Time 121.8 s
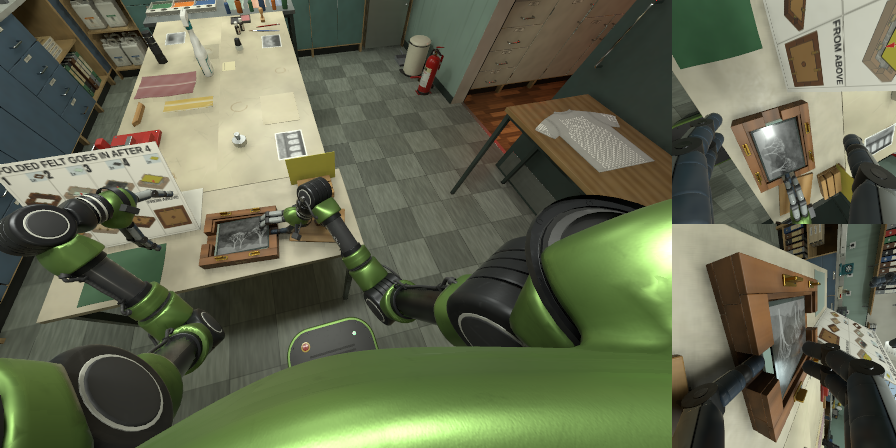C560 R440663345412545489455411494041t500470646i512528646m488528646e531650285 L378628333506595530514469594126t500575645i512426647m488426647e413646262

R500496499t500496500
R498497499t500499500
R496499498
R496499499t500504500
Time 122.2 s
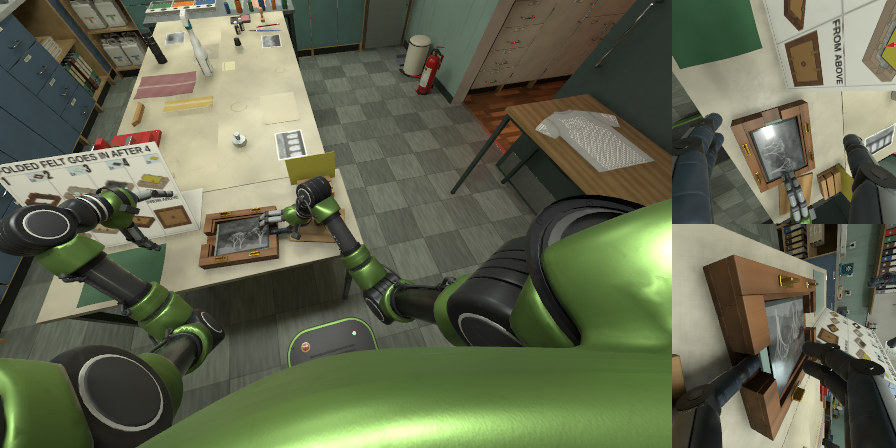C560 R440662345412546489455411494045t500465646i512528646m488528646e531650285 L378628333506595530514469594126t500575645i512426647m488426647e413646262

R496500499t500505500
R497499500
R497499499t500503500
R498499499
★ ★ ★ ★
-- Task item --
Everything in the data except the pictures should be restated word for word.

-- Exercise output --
Time 121.8 s
C560 R440663345412545489455411494041t500470646i512528646m488528646e531650285 L378628333506595530514469594126t500575645i512426647m488426647e413646262

R500496499t500496500
R498497499t500499500
R496499498
R496499499t500504500
Time 122.2 s
C560 R440662345412546489455411494045t500465646i512528646m488528646e531650285 L378628333506595530514469594126t500575645i512426647m488426647e413646262

R496500499t500505500
R497499500
R497499499t500503500
R498499499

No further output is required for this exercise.